Some practical considerations are needed. First of all, a quantitative comparison of the front- and the back-LPD would suggest that the former elicits more muscle excitation matched for relative external loads, thus appearing preferable. However, a more profound examination possible due to high-density EMG reveals that the primary muscles involved are stimulated differently. On this basis, both exercises should be included in practice. A further point regards the extensibility of both variations to all populations. As for the considerations previously made for the back-overhead press (Coratella et al., 2022b), the back-LPD requires greater gleno-humeral joint mobility to be performed safely and effectively.
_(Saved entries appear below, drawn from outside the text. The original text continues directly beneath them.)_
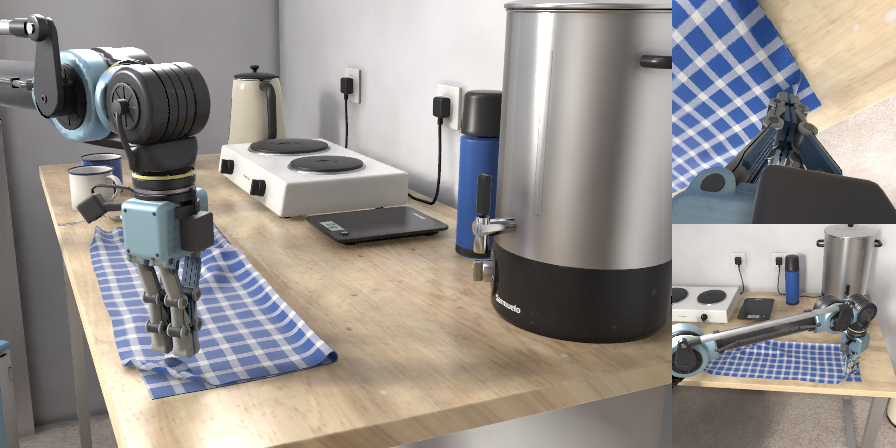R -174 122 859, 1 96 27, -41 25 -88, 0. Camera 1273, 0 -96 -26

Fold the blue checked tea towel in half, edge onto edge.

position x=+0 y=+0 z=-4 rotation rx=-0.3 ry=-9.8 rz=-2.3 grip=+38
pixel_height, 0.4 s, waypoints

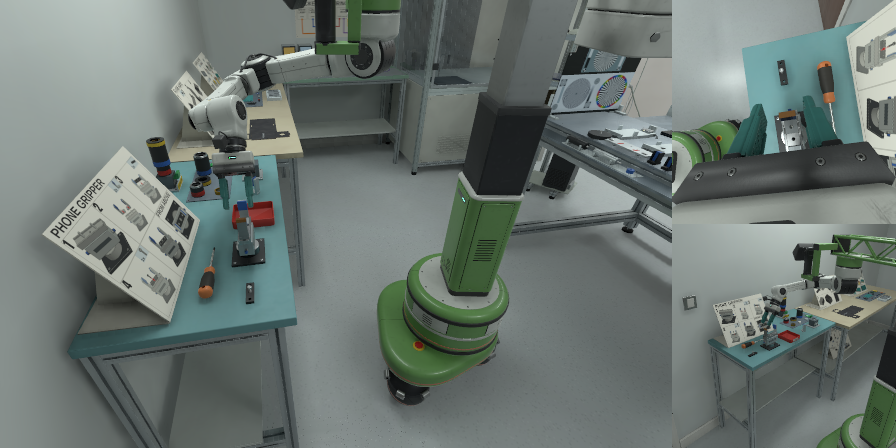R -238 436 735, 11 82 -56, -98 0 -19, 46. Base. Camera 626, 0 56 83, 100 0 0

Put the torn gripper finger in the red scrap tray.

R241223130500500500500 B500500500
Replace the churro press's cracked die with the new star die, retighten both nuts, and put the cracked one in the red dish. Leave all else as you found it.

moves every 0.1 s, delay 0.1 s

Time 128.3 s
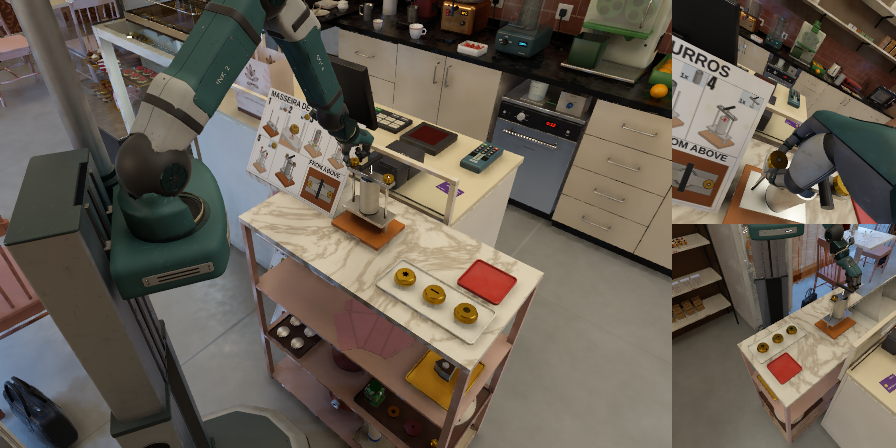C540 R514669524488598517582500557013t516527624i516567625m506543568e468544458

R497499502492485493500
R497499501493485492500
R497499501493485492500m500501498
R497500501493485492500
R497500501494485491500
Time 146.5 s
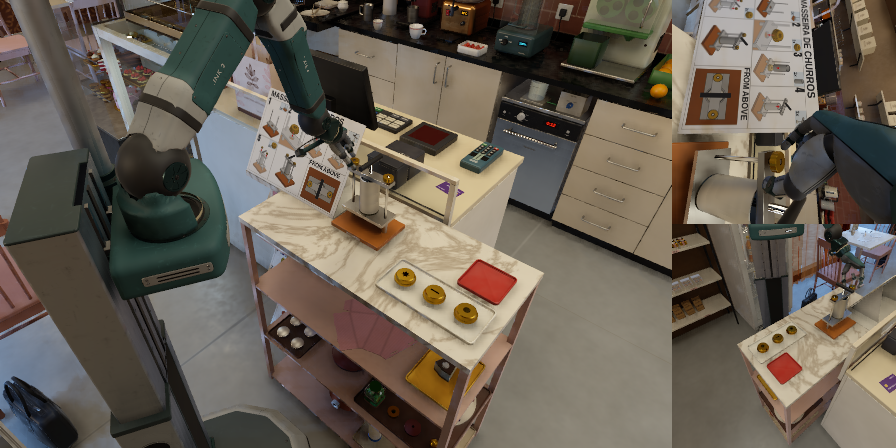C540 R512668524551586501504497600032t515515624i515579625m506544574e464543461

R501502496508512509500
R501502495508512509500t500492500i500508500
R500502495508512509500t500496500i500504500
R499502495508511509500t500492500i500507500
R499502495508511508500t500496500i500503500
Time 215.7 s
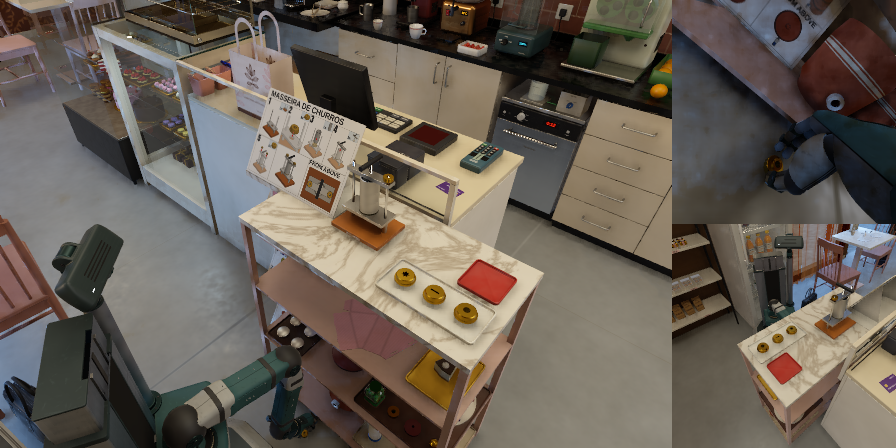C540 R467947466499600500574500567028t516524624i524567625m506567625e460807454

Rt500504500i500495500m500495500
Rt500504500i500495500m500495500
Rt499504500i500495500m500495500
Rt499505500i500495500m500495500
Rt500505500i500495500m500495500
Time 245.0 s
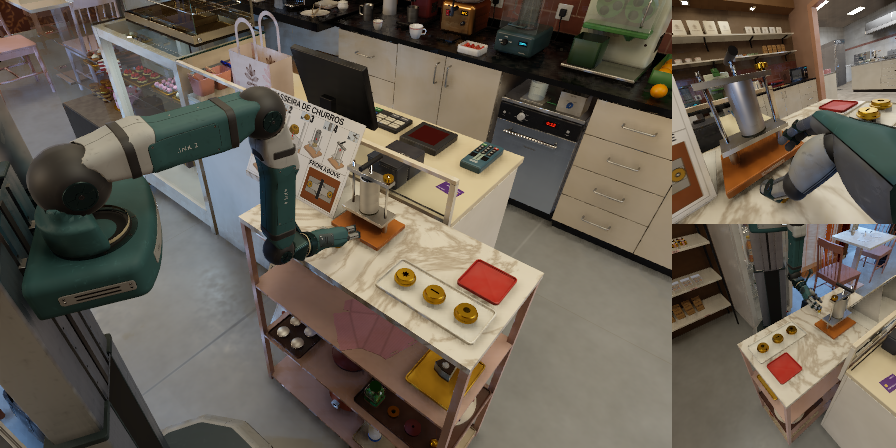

Indeed, people with poor mobility would be forced to flex the neck to let the bar pass backward. Additionally, a previous study reported that incorporating exercises passing from the “high-five” position may result in greater shoulder instability (Kolber et al., 2013). However, the same authors acknowledged possible confounding results from false positive evaluations, thus that the relationship may not be so clear (Kolber et al., 2013). Consequently, rather than excluding a priori the backward variation, one may accustom individuals to first tolerate and then safely and effectively perform such an initially less comfortable position. This would lead to a more posterior position, possibly decreasing kyphotic postures especially in sedentary people. Eventually, both the front- and the back-LPD should be prescribed to vary the spatial stimuli to the prime movers.